We were the first to analyze transformer parameters looking at the contextualized embeddings learnt from translation data and the attention patterns that emerge.

We observed that attention is often very sparse producing highly regular patterns such as the once shown above. These insights led to the possibility of replacing trainable attention heads with fixed patterns, effectively reducing model size and supporting low-resource scenarios with a valuable prior.

Comparing language and translation models

Pre-trained neural language models appeared shortly after the start of the FoTran project and changed the NLP landscape. Turning our attention to a comparison between language and translation models was a natural adjustment. Masked language models and translation model encoders show surprising difference in the representations they learn and we looked at contextualization of the embeddings in particular using measures of self-similarity (SelfSim) and intra-sentential similarity (IntraSim), see Ethayarajh (2019) for more details.

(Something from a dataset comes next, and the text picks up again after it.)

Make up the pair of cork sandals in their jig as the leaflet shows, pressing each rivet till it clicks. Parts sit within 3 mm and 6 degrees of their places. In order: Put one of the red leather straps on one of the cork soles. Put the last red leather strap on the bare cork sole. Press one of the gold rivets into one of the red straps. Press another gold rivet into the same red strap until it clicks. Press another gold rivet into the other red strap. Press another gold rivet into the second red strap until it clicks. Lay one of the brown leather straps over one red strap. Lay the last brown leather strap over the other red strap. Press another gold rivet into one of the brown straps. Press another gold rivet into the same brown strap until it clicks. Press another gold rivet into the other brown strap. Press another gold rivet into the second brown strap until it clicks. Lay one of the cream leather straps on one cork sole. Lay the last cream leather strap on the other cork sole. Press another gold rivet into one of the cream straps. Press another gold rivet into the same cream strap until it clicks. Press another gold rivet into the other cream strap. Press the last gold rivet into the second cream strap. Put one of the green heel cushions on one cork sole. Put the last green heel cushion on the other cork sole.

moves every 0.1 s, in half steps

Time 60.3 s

However, turning a pre-trained masked language model into a translation encoder is possible through fine-tuning and alignment. Representation Similarity Analysis (RSA) and Projection-Weighted Canonical Correlation Analysis (PWCCA) show the effect of such a transformation.

Training dynamics

Another interesting observation is the differences in training dynamics between translation and language models of different kinds. We measured loss change allocations (LCA) in encoder-decoder models and compared them to masked and causal language models.

Interesting differences appear depending on the training objectives applied. Middle layers in masked language models contribute less to the optimization of the loss function whereas translation models are more balanced. Causal language models are somewhat in between and reflect quite well the behavior of the translation model decoder, which is quite natural as they both represent generative components. The overall contribution of the feed-forward block is also remarkable. This demonstrates that a lot of adjustments need to be made in that component especially in upper layers.

Looking at the loss change allocation over time, we can also see the effect of strong activities in upper layers. Naturally, the biggest changes happen in the beginning after some warmup period. Masked language models seem to oscillate for a slightly longer time but this may be a scaling effect as well.

Aggregating LCA over individual attention heads is also interesting. In general, change allocations are quite evenly distributed but it also looks like certain heads do the heavy lifting in active layers.

Looking at those insights, it can be useful to re-think model architectures and training schedules. LCA provides valuable information that could lead to more efficient model design and training procedures.

Disentangle representations

One of the most interesting questions in interpretability studies is to find out what kind of information is encoded in neural language models and where. Can we identify the components that represent certain specific attributes or types of linguistic knowledge? We applied a de-biasing technique based on iterative nullspace projection that tries to identify a projection that removes information from pre-trained embeddings that can be used by a linear classifier to detect such information (see Ravfogel at el., 2020 for more information).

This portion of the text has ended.